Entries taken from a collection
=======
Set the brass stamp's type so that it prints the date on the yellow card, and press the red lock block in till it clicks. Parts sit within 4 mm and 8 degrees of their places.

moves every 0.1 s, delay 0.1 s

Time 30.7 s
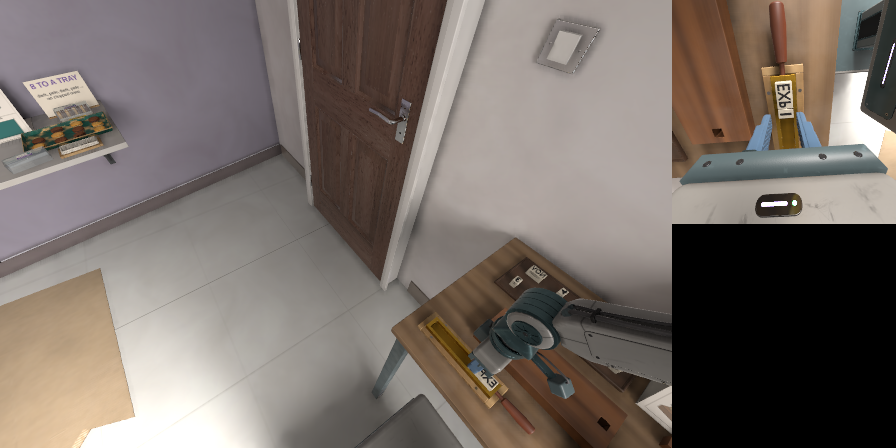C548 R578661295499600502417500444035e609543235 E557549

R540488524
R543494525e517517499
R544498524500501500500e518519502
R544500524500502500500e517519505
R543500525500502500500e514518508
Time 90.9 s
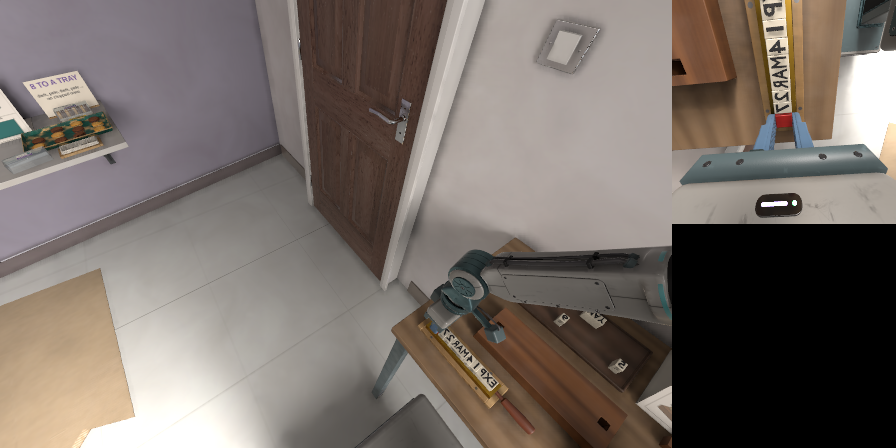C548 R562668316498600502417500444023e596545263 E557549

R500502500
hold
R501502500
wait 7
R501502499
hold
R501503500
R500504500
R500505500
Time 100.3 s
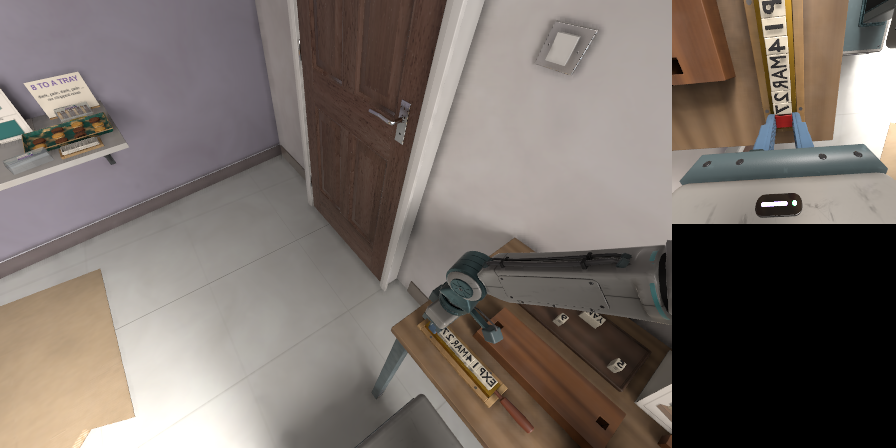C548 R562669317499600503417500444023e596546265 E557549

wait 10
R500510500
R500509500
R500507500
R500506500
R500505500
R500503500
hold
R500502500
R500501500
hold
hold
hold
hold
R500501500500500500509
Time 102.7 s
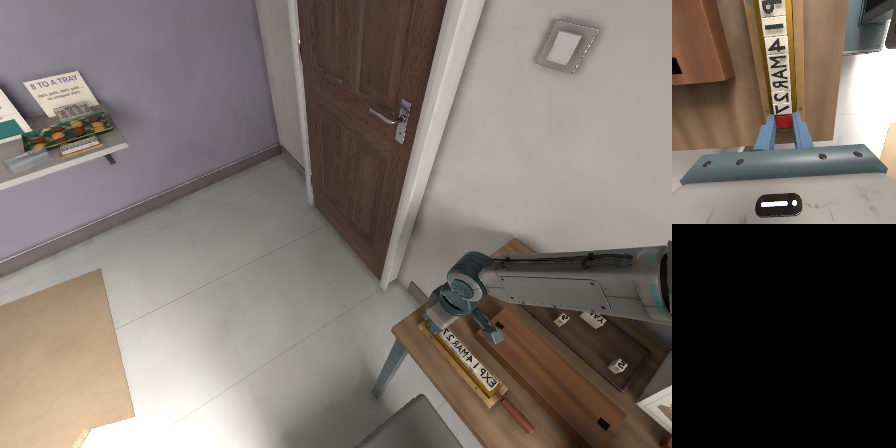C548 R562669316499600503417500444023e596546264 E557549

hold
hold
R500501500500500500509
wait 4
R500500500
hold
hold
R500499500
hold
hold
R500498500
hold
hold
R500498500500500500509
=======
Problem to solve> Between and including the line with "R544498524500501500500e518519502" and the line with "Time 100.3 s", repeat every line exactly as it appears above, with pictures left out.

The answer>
R544498524500501500500e518519502
R544500524500502500500e517519505
R543500525500502500500e514518508
Time 90.9 s
C548 R562668316498600502417500444023e596545263 E557549

R500502500
hold
R501502500
wait 7
R501502499
hold
R501503500
R500504500
R500505500
Time 100.3 s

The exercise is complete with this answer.